Given an integer $n$ and a group $G$ (abelian if $n \geq 2$), it's always possible to construct a $K(G,n)$ as a cell complex. The standard procedure is to choose a presentation $\langle S | R \rangle$ of $G$, construct a wedge sum of $n$-spheres (one for each generator in $S$), then attach an $(n+1)$-cell for each relation in $R$ via an attaching map determined by that relation. This gives you an $(n-1)$-connected space with $\pi_n = G$, and you continue attaching higher dimensional cells to kill off the higher homotopy groups.
This approach works, at least in theory, but relies on knowing what the next highest homotopy group at each stage is. The details get cumbersome as you attach more cells, and it's not clear to me that you can hope to get an explicit cell structure in this way. However, for some cases like $K(\mathbb{Z},2)=\mathbb{C} P^\infty$, the cell structure is rather simple to describe: $\mathbb{C} P^\infty$ has exactly one cell in every even dimension, and the attaching map for the $2k$-cell corresponds to the fiber bundle $S^{2k-1} \rightarrow \mathbb{C} P^{k-1}$.

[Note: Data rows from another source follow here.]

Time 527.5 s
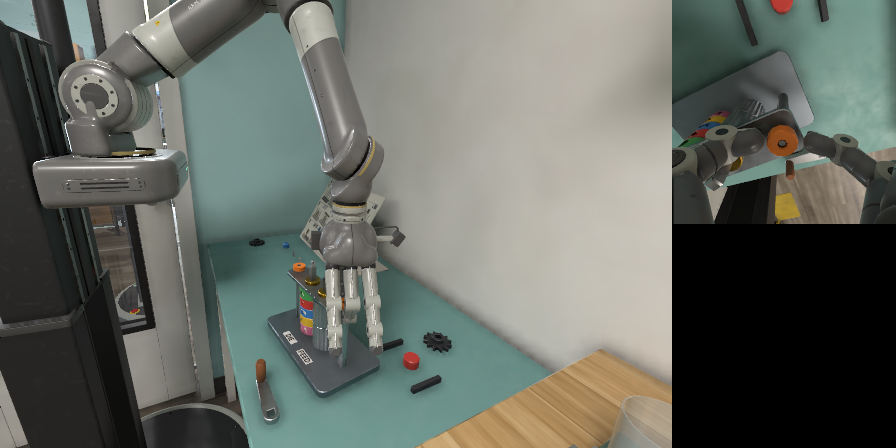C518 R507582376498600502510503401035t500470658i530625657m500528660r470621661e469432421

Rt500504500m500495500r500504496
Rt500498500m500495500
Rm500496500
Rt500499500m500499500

My question is this: are there any other examples of $K(G,n)$'s that turn out to be familiar spaces like $S^1$, $\mathbb{C} P^\infty$, and $\mathbb{R} P^\infty$? Or just ones with easy to understand cell structures at all?
Best Answer
For $K(G,1)$ spaces there are some geometric methods. The key thing about the $K(G,1)$ property is that a connected CW complex possesses that property if and only if the universal covering space of that complex is contractible. And there are several examples of theorems of the form "such-and-such hypotheses imply that the universal covering space is contractible".

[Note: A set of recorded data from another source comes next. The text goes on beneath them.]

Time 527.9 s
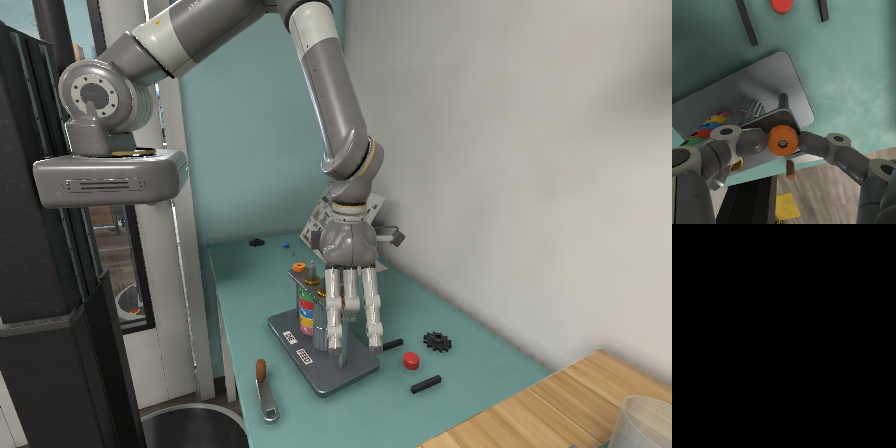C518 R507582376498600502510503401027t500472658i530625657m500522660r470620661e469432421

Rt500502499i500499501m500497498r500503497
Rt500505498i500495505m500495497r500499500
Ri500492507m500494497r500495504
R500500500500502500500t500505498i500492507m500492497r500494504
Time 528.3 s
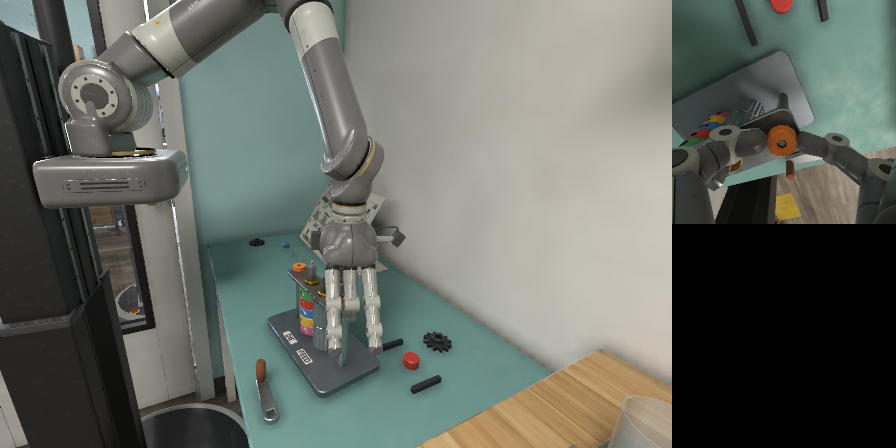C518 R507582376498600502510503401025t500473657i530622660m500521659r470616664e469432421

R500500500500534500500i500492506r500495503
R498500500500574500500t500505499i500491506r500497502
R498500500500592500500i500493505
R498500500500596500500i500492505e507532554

Here's one such class of examples, coming from Riemannian geometry. Let $M$ be a smooth connected $m$-manifold, and let $g$ be a complete Riemannian metric on $M$ (for what it's worth, all smooth compact manifolds have finite CW-complex structures). If all sectional curvatures of $g$ are non-positive, then $M$ is a $K(G,1)$ space. The reason this is true is because the universal cover $\widetilde M$ is simply connected $m$-manifold, the lift $\tilde g$ is a complete Riemannian metric with nonpositive sectional curvatures, and now one applies the Cartan-Hadamard theorem to conclude that $\widetilde M$ is diffeomorphic to $\mathbb R^m$ and is therefore contractible, and so $M$ is a $K(G,1)$ space.

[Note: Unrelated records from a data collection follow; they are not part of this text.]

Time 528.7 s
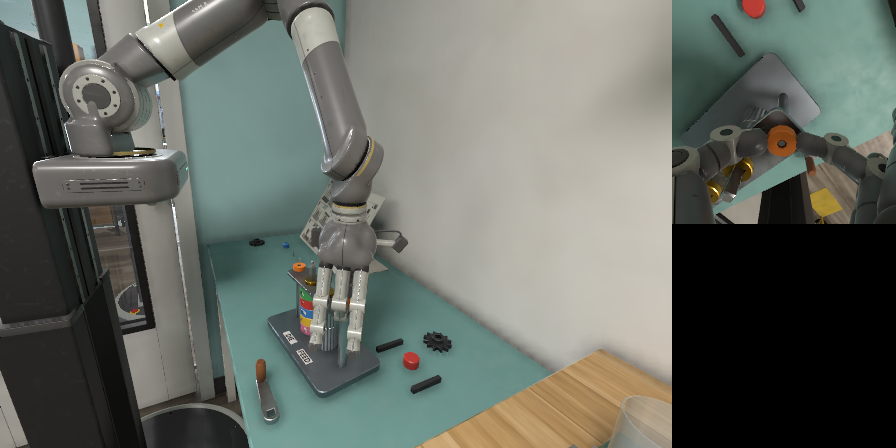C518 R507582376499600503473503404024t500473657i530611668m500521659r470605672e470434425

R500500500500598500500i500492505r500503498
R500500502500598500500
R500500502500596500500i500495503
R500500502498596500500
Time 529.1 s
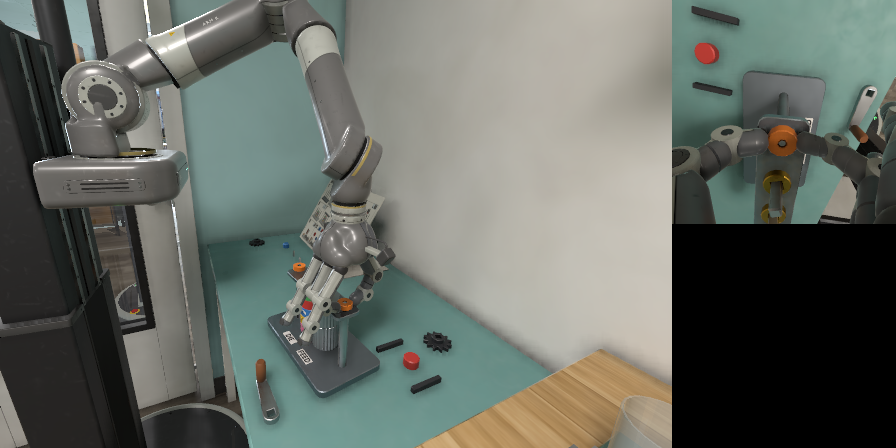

For some very specific examples, if $m=2$ and if $M$ is any connected 2-manifold that is not homeomorphic to $\mathbb S^2$ or $\mathbb R P^2$ then $M$ is a $K(G,1)$ space (because all such surfaces have a complete Riemannian metric of constant curvature $0$ or $-1$, by an application of the Riemann mapping theorem). So, for example, for each $g \ge 2$ the closed, oriented surface of genus $g$ is a $K(G,1)$ space.